Figure 8-7 Information Request
Note In addition, during calls, endpoints are instructed to send periodic unsolicited IRRs to report their call state. Cisco endpoints (proxies and gateways) send IRRs whenever a state transition exists, so that accounting information is accurate.
Whenever an IRR is sent, the age tags on the registration information for the endpoint are refreshed. In addition, if the IRR contains Cisco accounting information in its nonStandardData field, this information is used to generate authentication, authorization, and accounting (AAA) transactions.
To ensure that accounting is as accurate and simple as possible, the gatekeeper will confirm IRRs from Cisco gateways and proxies by sending an ICF. If the gateway or proxy does not receive the ICF, the IRR should be resent.
The RAS status information messages include IRQ, IRR, IACK, and INAK.
Location Request
An H.323 LRQ message is sent by a gatekeeper to another gatekeeper to request information about a terminating endpoint, as shown in Figure 8-8.

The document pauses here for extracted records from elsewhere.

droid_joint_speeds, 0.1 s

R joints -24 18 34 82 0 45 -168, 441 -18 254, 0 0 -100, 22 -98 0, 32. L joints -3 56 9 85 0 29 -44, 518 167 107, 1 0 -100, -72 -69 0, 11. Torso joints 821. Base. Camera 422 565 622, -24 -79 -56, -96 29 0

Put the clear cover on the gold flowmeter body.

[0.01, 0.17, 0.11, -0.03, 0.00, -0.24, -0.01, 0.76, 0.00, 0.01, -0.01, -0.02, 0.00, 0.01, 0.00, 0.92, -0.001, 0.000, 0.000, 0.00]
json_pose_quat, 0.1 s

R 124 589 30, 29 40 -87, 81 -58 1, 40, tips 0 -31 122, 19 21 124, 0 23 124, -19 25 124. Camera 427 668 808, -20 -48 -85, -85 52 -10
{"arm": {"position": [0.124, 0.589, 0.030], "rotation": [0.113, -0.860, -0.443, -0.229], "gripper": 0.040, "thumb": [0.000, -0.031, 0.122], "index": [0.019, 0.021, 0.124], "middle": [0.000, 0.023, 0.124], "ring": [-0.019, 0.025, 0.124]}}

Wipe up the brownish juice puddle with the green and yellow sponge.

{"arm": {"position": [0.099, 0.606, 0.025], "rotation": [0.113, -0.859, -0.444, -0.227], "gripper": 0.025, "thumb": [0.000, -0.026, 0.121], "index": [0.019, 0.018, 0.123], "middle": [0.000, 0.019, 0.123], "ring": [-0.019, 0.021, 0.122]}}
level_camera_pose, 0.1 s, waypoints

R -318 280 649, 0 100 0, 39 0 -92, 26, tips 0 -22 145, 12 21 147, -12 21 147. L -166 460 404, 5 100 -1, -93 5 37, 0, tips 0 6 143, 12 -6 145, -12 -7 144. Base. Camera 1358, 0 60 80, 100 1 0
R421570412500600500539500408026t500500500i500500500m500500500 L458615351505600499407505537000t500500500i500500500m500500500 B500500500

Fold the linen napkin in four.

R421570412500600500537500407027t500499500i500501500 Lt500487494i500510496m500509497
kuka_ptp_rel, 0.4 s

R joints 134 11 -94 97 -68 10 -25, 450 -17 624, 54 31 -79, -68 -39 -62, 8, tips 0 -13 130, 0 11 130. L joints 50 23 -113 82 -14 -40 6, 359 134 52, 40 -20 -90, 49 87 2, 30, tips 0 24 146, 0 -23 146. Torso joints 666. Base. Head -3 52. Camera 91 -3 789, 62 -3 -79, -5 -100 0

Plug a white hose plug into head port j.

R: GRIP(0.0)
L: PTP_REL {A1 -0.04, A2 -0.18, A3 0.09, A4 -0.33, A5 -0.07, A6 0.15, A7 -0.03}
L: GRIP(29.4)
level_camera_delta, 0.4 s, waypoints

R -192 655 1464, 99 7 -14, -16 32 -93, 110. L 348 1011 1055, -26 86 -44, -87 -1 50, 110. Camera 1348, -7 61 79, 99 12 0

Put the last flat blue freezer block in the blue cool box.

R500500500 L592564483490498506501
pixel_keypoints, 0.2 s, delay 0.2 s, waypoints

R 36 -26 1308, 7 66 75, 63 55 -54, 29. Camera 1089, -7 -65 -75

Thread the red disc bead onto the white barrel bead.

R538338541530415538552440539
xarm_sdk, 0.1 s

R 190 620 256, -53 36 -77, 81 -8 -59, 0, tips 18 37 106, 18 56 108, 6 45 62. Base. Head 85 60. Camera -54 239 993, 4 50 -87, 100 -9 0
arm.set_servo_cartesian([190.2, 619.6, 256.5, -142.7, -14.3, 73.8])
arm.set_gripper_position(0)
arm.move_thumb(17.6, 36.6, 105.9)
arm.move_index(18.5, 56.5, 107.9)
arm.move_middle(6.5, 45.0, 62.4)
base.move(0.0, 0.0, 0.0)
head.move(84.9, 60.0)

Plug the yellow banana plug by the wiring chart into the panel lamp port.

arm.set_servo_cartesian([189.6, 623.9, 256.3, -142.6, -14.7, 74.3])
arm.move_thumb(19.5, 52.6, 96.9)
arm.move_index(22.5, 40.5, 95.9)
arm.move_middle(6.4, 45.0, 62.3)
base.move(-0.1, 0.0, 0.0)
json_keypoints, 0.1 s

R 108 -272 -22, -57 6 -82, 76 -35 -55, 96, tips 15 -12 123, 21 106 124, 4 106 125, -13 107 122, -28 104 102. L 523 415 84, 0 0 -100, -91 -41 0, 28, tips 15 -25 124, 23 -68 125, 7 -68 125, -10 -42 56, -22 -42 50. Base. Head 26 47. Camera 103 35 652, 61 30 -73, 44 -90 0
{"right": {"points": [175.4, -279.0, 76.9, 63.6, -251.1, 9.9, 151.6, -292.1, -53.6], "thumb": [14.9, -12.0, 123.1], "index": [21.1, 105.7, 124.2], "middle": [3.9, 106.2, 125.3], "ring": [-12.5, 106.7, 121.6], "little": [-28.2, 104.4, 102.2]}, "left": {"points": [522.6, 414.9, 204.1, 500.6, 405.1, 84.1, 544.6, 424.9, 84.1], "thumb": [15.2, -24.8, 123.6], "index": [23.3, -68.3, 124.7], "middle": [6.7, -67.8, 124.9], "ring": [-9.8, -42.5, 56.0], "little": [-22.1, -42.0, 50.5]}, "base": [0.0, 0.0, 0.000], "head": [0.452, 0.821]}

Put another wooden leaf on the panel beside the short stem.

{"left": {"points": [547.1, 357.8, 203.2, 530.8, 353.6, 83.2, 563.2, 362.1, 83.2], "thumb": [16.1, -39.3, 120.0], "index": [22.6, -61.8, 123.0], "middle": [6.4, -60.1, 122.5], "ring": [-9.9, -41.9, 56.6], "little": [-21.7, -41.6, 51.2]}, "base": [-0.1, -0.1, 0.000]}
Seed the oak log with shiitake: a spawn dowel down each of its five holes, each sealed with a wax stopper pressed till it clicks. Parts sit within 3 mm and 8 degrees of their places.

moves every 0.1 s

Figure 8-8 Location Request
The second gatekeeper determines the appropriate endpoint on the basis of the information contained in the LRQ message. However, sometimes all the terminating endpoints are busy servicing other calls, and none are available. If you configure the lrq reject-resource-low command, the second gatekeeper will reject the LRQ request if no terminating endpoints are available. If the command is not configured, the second gatekeeper will allocate and return a terminating endpoint address to the sending gatekeeper even if all the terminating endpoints are busy.
Note The gatekeeper sends out a RIP message to an endpoint or gateway to prevent call failures because the RAS message timeouts during gatekeeper call processing. A gateway receiving a RIP message knows to continue to wait for a gatekeeper response.